鍵は部屋のなか。英語がしゃべれないので困ったけど、
フロントでたった四つの単語だけが出た。
「キー・インサイド、ミー・アウトサイド」。
それだけで相手は、「うん、わかった」と。 |
リサ |
ホテルというと、フロントに電話をかけるのが
難しいって言いますね。
身ぶり手ぶりができないだけに。
友達がアメリカに行ったとき、
アイロンを借りようとしたんだけど、
電話で「アイロン」って言っても通じない。
結局、フロントまで行って、
英語のスペルを書いたそうです。
アイロン(iron)は「アイアン」って発音するから、
通じないです。 |
松本 |
アイロンを持ってきてくれというのは、
英語でどう言います? |
リサ |
「キャナイ・プリーズ・ハブ・アナイアン?
(Can I please have an iron?)」 |
松本 |
アイアンにはanがつきますね。
日本人が苦手なのがこの冠詞。
「ザ」なのか「ア」だったか、
いろいろ考えてもわからないから、
冠詞と一緒に一つの言葉として
覚えたほうがいいというのが僕の考えです。
アナイアンと。
文章もひとつのかたまりとして
発音を覚えたほうがいいですね。
「座ってください、テイカ・シート(Take a seat)」
と言うのを、ある日本人は「タクシー」と聞き間違えた。
だから、「テイク・ア・シート」じゃなく、
「テイカシート」とかたまりで覚える。
“not at all”はアメリカ人は
「ナタトール」と言いますが、
なかなかそんな発音はできないので、
「ナレロー」とそのまま覚えてしまう。 |
リサ |
単語を「これはどういう意味?」って聞くと、
みんなだいたい答えられるんですけど、
実際の会話では使えない。
もったいないですよね。 |
松本 |
それと、英語は結論を言うのね。
日本語で「きみ、まだ若いよ」は
「ユウ・アー・ヤング(You are young)」
じゃないんです。
英語では「グロー・アップ(Grow up)」。
若いから、もっと大人になれというんです。
ところが日本語は結論を言いませんね。
「電話が鳴ってるよ」と言うとき、
「はい」なんて答える人はいません。
つまり「電話を取れ」ということでしょう。
だから英語では
「ザ・フォーン・イズ・リンギング
(The phone is ringing)」じゃなく、
「ゲット・ザ・フォーン(Get the phone)」
取れ、なんです。
ノックしたら、「ゲット・ザ・ドア(Get the door)」
行け、です。
getには、ものすごくいろんな意味がありましてね。
giveとgetは英語の基本です。
だけど、学校ではいっさいそれを教えません。 |
糸井 |
日本人が外国に行ったときに、
いちばん使うのがwantじゃないですか。
これがほしい、あれが飲みたい。 |
リサ |
「アイ・ウォント・ディス」とか。
でも言葉としては、ちょっと幼稚です。
子どもが「アイ・ウォント・キャンディ」と言うみたいで。 |
糸井 |
「ほちい、ほちい」でしょう。 |
松本 |
赤ちゃんが話す最初の言葉は、「ギブ・ミー」ですね。
「ギブ・ミー・メルク(milk)」。
それは、さっきの、結論を言うこと、なんです。
欲しいじゃなくて、くれ。
このあたり、大阪ですね。
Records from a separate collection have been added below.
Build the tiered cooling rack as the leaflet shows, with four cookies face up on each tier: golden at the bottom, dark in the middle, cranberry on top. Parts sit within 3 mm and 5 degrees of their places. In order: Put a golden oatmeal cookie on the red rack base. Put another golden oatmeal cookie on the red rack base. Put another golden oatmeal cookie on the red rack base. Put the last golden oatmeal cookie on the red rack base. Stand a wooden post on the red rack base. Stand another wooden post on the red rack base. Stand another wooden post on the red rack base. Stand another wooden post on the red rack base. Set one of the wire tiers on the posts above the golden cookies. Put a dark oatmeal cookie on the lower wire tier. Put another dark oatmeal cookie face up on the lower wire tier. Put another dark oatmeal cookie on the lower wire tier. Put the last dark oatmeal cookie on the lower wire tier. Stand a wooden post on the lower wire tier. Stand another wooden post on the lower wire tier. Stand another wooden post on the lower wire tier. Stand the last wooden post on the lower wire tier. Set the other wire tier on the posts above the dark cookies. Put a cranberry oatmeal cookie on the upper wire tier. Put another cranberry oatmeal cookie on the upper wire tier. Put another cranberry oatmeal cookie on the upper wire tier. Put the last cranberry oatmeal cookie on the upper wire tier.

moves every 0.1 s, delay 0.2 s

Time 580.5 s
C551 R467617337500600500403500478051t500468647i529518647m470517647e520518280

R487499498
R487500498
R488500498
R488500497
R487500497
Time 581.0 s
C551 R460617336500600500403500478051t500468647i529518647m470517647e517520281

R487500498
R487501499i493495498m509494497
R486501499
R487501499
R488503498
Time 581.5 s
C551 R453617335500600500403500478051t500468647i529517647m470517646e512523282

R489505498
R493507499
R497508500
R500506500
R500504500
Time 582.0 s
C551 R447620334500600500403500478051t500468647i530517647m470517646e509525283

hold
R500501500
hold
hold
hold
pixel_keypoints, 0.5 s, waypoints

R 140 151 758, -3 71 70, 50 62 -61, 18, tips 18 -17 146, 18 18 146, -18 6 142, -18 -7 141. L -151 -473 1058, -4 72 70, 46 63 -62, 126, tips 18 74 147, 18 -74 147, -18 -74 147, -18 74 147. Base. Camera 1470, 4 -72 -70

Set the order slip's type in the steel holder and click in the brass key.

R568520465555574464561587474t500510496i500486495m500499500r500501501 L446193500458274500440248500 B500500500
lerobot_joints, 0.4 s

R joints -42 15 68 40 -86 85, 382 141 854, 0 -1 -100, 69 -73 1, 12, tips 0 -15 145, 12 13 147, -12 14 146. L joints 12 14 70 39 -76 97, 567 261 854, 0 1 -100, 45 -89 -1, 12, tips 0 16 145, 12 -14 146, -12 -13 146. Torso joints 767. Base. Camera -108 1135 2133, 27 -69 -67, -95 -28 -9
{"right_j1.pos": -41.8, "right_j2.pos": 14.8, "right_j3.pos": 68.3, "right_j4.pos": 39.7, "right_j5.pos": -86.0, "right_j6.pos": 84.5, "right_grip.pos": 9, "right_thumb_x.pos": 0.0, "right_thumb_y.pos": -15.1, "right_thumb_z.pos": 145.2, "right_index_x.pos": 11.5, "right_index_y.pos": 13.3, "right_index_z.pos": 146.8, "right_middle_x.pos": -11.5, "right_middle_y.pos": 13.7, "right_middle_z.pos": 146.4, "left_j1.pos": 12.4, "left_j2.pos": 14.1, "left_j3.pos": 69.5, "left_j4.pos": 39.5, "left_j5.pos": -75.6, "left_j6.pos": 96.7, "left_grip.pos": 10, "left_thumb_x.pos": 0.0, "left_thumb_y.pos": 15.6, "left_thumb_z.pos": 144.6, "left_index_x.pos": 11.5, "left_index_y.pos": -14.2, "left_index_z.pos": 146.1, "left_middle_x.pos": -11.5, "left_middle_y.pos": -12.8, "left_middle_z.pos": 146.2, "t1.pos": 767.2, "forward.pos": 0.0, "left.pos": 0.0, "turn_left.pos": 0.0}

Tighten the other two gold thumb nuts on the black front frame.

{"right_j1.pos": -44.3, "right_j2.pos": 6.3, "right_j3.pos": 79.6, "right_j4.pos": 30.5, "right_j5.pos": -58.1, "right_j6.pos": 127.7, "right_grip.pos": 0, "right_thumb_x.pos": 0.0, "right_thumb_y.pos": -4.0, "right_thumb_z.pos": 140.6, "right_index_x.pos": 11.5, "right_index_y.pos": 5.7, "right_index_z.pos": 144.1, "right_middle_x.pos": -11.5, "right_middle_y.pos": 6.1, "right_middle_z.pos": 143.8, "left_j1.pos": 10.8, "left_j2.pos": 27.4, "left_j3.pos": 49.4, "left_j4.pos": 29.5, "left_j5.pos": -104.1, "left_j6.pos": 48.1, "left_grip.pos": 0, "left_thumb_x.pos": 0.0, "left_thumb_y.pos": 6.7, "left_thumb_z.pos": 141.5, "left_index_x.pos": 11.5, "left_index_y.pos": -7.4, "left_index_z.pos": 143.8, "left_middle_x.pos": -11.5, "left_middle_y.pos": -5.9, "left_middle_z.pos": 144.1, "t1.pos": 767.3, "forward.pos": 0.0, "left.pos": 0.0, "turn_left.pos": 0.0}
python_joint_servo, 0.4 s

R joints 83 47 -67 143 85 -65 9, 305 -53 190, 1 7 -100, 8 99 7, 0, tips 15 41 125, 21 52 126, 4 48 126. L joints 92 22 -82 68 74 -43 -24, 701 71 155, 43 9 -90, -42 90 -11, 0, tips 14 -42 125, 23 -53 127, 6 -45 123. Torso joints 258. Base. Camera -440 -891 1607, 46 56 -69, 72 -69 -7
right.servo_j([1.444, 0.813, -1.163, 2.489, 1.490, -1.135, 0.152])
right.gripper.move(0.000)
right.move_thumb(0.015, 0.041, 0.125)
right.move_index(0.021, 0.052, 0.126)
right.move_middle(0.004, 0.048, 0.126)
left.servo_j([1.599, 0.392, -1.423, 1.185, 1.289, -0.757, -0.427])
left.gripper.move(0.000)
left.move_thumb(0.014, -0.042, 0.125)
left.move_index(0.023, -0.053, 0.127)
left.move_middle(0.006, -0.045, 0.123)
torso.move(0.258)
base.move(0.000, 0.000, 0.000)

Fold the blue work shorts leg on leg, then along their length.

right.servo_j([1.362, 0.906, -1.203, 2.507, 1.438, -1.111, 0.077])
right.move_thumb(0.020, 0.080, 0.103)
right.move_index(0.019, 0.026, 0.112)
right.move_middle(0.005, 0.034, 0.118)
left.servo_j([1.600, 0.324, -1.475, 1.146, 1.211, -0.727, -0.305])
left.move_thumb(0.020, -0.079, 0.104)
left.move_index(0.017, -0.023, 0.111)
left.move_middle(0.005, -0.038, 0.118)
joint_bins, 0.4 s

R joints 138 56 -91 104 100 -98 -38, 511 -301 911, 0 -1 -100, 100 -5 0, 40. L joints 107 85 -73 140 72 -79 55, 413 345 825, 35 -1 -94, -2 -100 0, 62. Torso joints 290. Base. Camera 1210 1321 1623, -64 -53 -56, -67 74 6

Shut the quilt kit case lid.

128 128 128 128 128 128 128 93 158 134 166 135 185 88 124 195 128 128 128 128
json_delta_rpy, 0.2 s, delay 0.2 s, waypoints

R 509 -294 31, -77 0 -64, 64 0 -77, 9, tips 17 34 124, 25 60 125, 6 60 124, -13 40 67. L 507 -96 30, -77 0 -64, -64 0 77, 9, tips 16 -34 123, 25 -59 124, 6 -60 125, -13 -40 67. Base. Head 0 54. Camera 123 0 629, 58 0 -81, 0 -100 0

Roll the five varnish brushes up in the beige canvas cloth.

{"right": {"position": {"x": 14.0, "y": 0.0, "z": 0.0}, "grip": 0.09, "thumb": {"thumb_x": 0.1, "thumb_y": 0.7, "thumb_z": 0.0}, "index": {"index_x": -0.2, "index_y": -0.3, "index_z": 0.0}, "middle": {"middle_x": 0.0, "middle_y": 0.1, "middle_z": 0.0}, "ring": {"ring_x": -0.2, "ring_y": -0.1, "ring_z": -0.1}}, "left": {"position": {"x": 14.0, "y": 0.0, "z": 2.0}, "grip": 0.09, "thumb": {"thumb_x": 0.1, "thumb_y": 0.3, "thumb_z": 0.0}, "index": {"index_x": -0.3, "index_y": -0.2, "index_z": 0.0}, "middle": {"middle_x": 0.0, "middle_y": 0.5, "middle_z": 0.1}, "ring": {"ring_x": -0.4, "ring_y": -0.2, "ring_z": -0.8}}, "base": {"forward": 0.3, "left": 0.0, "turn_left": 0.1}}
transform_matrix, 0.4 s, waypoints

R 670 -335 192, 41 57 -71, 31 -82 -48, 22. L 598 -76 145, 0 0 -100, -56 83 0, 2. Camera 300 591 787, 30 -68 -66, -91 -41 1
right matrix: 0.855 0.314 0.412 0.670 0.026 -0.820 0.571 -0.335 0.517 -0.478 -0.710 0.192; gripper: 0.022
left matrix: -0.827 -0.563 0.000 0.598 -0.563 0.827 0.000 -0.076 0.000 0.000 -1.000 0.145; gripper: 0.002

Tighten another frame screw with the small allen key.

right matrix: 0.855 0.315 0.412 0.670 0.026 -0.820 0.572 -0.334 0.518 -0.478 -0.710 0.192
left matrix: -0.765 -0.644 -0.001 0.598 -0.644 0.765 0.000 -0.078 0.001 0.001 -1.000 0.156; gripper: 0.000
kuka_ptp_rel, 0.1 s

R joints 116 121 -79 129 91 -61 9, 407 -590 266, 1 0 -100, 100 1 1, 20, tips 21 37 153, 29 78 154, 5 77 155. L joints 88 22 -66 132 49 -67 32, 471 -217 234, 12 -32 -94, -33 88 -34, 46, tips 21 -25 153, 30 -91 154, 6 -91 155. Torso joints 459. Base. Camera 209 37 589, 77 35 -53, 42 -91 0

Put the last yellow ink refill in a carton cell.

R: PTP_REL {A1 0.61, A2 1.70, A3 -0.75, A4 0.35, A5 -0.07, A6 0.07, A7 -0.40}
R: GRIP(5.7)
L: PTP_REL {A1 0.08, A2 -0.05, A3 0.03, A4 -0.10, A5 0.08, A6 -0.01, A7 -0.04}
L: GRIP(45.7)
買うてくれ。
また大阪の話になりますが、
難しいことは東京の人にまかせておきなはれ。
で、結局どうやねん。
「ダズ・イット・ワーク(Does it work)?」の発想。
使えるかどうかが大事。 |
糸井 |
workもよく出てきますね。 |
松本 |
ドラッグストアで「この薬効きますか?」は、
受験英語だと「イズ・イット・エフィケーシャス
(Is it efficacious)?」とやりますが、
アメリカ人はそんなの聞いたことがないから、
「ユー・ミーン・イット・ワークス
(You mean it works)?」と変えられちゃう。 |
リサ |
そういうことも含めて、
覚えたら、とにかく使うことですね。
私もうちにいるときはずっと英語なので
忘れるということはないんですけど、
それでもときどき、
それって英語でどう言うんだっけって、
すぐに出てこないことがあります。 |
松本 |
英語の勉強するのは筆記試験とかサイエンスじゃなくて、
アート、芸ですからね。
アメリカ人の発音をマネするというのは
芸人になりきることです。
だから外国人いやだという気持ちだったら
ぜったいにうまくならない。外国人好きやねんと。
関西で「英語好きやねん」といったら、
「アイ・ライク・イングリッシュ、
イングリッシュ・ライクス・ミー」。
桂枝雀も英語の落語で言ってる。
「僕は大阪好きやねん。アイ・ライク・オーサカ、
オーサカ・ラブズ・ミー・バック」。
わかりやすいですね。大阪と自分が一体化。
東京だと、おれは東京好きだけど、
東京がおれを好きかどうか関係ない。 |
糸井 |
英語の本はたくさん出ているし、
英会話学校も繁盛しています。
英語をマスターするのに効果的な方法は? |
リサ |
学校に行くのもいいと思いますけど、
高いお金出して何も覚えられなかったら
もったいないような気もするし。 |
松本 |
ディベート的な発想は英語にすごく役に立ちますから、
まず日本語でディベートを勉強するのもいいですよ。
論理的にものの道筋を立てる。白黒はっきりさせるとか。
とにかく、英語では後ろにさがっちゃいけませんね。
これでもか、これでもかというくらい前に出て。 |
リサ |
主張しないと。 |
糸井 |
僕は外国の人と会うとき日本を背負っちゃうんですよ。
「バカだな、日本人は」と思われたない。
それでなるべく立派にしゃべろうと思って、
「クッジュー・プリーズ」とか考えて、
そこで止まっちゃう。
そういう意味じゃ、Tシャツに短パンですね。
スーツな気持ちをやめる。
しゃべれなくても当たり前だろう、
と思わせたほうがイケるかもしれない。 |
松本 |
開き直るということです。 |
糸井 |
最後に、話すのとヒアリング、どちらが先でしょうか。 |
リサ |
話すと聞くはセットですけど、
私は話すほうが上達は早いと思います。 |
糸井 |
アクティブですよね。
ヒアリングだと黙ってじっとしててもいいわけで。 |
リサ |
そうなの。流されちゃうんです。
うちの父は日本に住んで13年ですが、
ほとんど日本語を話せないんです。
テキストもいろいろ買ったけど、
忙しくてほとんど見なくて。
仕事では日本語を必要としないし、
母親は両方をしゃべれるから、楽なほうにいって、
会話は英語。
日本にいるから日本語は耳にしてるんですけど、
やっぱり自分で話さないとダメですね。 |
松本 |
なるほど、僕は聞くほうが先だと思ってたけど、
まずしゃべろうという気持ちですか。
呼吸と同じで、出すほうが先、出したら入ってくる。
そうか。僕は今日、学びましたね。 |
糸井 |
アイデアと同じですね。
使わずにためるより、
まず出し切ったほうが、また増える。